Definition 2. Let $\alpha,\beta$ be ordinals. $\beta$ is cofinal of $\alpha$ means that there exist a cofinal subset of $\alpha$, $v$, and $\langle \beta,\in\rangle\cong\langle v,\in \rangle$.

Definition 3. Let $\alpha$ be ordinal. $\operatorname{cf}(\alpha)$ means that $$\min\{\beta\mid \beta\text{ is a ordinal and there exist a cofinal subset of } \alpha, v,\text{ and } \langle \beta,\in\rangle\cong\langle v,\in\rangle))\}$$

Question 1. If $\alpha$ be limit ordinal, then $\operatorname{cf}(\aleph_\alpha)=\operatorname{cf}(\alpha)$.

Question 2. Let $\alpha,\beta$ be ordinals. $\operatorname{cf}(\alpha+\beta)=\operatorname{cf}(\beta)$.

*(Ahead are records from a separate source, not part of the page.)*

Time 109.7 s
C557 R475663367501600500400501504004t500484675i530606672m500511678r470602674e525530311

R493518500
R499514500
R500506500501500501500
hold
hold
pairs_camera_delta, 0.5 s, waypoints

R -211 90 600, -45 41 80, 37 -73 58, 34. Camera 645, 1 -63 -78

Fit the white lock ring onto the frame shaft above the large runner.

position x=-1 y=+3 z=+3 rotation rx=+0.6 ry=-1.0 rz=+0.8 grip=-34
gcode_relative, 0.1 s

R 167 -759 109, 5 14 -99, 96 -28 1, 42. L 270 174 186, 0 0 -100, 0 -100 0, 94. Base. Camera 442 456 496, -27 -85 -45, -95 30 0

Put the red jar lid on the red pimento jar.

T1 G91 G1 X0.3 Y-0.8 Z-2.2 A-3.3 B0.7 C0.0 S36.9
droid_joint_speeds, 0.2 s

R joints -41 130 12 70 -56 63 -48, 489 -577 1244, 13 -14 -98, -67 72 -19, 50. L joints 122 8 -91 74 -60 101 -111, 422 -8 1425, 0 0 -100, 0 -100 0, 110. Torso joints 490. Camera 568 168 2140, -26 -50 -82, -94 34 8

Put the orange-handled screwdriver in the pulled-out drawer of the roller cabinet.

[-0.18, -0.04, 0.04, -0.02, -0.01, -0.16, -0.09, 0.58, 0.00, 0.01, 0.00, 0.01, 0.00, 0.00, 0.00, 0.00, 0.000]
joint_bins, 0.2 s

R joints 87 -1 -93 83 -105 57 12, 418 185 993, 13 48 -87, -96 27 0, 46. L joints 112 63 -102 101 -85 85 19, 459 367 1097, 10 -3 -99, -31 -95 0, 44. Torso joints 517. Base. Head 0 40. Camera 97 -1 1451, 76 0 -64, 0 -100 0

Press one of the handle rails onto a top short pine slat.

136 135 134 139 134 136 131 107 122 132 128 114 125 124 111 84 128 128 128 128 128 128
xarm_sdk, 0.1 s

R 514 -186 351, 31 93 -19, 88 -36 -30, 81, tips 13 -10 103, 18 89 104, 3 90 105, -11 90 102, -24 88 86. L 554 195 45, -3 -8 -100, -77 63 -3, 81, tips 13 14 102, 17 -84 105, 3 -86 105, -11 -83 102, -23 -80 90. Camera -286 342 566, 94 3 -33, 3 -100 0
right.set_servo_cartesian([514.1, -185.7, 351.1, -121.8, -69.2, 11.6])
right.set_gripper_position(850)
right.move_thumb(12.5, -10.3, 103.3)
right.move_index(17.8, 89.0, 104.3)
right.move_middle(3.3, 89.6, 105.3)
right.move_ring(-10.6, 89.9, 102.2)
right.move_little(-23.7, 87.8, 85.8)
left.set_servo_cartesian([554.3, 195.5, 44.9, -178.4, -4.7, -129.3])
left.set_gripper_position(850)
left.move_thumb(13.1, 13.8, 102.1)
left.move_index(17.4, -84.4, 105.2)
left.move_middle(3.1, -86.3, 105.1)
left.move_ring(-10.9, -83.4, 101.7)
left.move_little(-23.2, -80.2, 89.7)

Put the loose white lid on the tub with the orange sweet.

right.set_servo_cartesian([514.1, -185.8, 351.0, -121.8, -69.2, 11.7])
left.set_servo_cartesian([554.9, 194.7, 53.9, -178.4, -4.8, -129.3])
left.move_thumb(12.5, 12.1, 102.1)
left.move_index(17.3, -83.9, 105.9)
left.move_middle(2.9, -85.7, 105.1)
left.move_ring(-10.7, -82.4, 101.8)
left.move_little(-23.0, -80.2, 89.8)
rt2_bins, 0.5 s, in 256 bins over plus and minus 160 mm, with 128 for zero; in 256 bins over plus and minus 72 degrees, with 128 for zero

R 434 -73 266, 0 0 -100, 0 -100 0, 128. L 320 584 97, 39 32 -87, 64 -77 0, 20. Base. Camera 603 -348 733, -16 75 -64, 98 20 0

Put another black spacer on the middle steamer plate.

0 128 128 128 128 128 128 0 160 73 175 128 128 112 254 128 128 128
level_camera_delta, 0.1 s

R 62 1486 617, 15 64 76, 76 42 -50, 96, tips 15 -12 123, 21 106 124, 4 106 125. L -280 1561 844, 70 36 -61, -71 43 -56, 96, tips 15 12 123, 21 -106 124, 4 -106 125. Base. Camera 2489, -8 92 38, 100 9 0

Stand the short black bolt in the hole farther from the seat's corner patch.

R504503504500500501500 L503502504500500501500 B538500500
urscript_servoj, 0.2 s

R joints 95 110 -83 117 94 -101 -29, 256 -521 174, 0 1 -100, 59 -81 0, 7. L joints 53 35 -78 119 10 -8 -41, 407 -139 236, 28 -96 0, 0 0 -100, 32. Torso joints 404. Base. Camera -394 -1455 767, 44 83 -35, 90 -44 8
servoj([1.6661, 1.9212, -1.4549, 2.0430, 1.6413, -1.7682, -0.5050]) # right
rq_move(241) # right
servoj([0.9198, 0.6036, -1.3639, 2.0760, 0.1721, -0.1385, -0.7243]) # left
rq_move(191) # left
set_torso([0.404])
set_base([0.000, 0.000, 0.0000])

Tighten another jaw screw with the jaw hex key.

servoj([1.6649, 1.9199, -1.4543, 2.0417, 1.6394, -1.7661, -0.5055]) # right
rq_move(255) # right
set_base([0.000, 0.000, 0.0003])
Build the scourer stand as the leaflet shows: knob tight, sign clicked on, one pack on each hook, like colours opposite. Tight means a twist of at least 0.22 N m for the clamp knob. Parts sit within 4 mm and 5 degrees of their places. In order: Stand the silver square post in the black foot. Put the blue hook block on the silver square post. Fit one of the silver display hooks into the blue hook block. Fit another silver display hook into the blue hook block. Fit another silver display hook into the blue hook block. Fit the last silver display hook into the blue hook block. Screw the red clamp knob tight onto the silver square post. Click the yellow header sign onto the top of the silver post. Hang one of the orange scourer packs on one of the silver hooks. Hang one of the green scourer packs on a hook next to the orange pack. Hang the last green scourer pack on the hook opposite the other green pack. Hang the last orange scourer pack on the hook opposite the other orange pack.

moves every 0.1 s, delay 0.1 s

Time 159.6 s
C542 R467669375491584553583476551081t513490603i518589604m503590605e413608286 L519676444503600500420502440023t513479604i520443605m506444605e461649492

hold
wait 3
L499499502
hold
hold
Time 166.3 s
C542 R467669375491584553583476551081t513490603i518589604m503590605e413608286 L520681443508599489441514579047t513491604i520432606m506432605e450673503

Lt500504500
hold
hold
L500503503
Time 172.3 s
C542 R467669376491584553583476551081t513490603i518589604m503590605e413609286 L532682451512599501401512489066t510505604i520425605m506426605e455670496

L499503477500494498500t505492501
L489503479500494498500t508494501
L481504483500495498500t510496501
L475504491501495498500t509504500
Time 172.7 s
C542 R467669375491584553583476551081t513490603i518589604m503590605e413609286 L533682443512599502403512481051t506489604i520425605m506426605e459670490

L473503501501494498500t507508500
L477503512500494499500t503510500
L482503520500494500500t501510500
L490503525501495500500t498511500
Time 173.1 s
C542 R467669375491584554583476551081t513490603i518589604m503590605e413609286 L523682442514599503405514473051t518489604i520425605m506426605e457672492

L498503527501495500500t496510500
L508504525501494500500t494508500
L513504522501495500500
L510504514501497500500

I tried to solve it like blow,

about question 1. $\alpha\le\aleph_\alpha$ and $\operatorname{cf}(\alpha)\le\alpha$ hence $\operatorname{cf}(\alpha)\le\aleph_\alpha$......[*1] $\operatorname{cf}(\operatorname{cf}(\alpha)) = \operatorname{cf}(\alpha)$　and [*1] hence $\operatorname{cf}(\aleph_\alpha)\ge\operatorname{cf}(\alpha)$

about question 2. $\alpha\le\alpha+\beta$ hence $\operatorname{cf}(\alpha)\le\operatorname{cf}(\alpha+\beta)$

Is it correct? and how can I show the invesrses of inequalities. Please help me.

Answer 1

Your approach implicitly assumes that cofinality is a non-decreasing function, which as you know is false.

Here’s an extended HINT for the second question, which I think is a little easier than the first. Once you’ve worked your way through that problem, we can worry about the other problem in a separate question if you’re still stuck on it.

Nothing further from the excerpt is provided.